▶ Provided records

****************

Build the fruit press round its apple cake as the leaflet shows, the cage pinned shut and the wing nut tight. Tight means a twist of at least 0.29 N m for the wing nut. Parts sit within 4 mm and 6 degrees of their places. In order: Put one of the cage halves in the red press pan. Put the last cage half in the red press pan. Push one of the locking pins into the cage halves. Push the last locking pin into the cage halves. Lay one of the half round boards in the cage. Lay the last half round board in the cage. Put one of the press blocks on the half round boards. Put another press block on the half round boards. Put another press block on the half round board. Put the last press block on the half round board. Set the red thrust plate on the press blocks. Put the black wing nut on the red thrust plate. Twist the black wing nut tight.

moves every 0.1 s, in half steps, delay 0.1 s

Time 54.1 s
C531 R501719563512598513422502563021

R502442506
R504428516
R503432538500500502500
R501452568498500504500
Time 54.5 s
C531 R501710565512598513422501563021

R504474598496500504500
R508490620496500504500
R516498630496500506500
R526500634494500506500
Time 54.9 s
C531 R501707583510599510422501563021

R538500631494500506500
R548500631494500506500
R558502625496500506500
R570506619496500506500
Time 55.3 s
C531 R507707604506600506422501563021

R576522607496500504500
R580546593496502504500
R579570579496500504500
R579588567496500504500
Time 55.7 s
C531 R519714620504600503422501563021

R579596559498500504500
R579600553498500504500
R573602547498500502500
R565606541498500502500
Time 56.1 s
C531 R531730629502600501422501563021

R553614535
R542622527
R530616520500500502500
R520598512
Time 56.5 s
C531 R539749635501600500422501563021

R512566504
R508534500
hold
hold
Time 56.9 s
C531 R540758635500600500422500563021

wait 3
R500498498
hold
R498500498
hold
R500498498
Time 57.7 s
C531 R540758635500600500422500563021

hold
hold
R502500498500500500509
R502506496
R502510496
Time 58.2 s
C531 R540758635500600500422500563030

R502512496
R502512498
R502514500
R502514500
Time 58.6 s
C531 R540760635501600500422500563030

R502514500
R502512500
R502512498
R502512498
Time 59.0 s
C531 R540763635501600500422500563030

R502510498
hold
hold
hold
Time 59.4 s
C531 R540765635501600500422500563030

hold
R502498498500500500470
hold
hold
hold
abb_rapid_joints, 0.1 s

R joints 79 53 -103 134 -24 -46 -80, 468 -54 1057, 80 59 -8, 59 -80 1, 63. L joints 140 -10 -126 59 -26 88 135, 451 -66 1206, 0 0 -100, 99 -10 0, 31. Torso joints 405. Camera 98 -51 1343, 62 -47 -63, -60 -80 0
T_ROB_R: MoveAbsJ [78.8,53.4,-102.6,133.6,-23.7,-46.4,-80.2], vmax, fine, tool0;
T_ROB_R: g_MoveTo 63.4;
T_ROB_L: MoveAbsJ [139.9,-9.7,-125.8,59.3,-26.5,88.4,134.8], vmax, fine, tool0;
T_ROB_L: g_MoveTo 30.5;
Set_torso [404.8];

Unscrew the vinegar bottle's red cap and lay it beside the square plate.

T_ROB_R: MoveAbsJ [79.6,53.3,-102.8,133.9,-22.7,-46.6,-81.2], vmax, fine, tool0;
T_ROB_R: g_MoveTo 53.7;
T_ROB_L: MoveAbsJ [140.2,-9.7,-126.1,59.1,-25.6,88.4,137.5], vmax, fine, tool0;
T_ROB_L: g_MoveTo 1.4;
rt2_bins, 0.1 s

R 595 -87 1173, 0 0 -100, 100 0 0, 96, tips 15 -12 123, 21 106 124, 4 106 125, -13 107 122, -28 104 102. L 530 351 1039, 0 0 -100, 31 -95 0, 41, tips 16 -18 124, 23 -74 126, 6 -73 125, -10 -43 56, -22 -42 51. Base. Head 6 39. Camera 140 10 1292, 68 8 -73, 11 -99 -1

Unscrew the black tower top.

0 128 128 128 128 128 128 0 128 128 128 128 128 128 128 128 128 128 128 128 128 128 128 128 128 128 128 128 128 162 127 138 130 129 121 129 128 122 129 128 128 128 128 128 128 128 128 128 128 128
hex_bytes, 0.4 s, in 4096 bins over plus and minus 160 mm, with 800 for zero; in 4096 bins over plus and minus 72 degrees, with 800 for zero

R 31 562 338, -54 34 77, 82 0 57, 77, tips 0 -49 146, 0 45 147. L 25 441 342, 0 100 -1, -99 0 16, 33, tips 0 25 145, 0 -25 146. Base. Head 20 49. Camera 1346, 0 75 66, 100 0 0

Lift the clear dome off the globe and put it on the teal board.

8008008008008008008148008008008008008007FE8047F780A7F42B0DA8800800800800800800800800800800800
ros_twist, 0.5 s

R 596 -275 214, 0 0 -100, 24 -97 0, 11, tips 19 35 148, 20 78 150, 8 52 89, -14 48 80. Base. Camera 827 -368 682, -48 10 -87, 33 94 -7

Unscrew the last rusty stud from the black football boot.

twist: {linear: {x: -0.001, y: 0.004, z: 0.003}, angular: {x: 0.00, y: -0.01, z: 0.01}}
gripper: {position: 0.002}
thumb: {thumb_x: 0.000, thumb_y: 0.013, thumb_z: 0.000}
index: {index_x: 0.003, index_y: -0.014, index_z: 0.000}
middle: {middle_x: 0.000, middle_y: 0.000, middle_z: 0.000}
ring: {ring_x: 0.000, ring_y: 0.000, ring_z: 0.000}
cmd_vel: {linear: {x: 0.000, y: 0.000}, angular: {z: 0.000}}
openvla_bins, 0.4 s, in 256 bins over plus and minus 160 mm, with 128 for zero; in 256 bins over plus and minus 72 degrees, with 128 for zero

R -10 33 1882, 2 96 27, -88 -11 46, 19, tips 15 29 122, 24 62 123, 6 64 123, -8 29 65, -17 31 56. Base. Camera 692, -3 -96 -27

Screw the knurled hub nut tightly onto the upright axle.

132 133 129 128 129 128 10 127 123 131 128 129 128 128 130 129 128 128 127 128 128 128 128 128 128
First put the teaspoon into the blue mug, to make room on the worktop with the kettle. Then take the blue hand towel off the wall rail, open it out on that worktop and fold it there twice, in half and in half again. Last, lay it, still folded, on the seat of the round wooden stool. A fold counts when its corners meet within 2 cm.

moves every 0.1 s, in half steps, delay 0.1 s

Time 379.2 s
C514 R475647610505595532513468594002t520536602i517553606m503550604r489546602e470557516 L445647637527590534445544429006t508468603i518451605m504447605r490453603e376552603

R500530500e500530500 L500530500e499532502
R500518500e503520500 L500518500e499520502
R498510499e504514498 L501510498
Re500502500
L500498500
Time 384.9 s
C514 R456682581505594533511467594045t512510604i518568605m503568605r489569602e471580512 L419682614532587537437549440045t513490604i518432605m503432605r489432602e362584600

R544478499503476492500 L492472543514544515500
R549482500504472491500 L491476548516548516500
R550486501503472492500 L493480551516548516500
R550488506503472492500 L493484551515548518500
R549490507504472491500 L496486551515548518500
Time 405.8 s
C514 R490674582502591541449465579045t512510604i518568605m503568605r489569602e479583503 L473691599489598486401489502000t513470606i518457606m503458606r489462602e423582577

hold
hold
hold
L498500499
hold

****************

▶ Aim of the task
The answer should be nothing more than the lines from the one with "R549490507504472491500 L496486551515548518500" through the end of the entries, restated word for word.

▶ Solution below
R549490507504472491500 L496486551515548518500
Time 405.8 s
C514 R490674582502591541449465579045t512510604i518568605m503568605r489569602e479583503 L473691599489598486401489502000t513470606i518457606m503458606r489462602e423582577

hold
hold
hold
L498500499
hold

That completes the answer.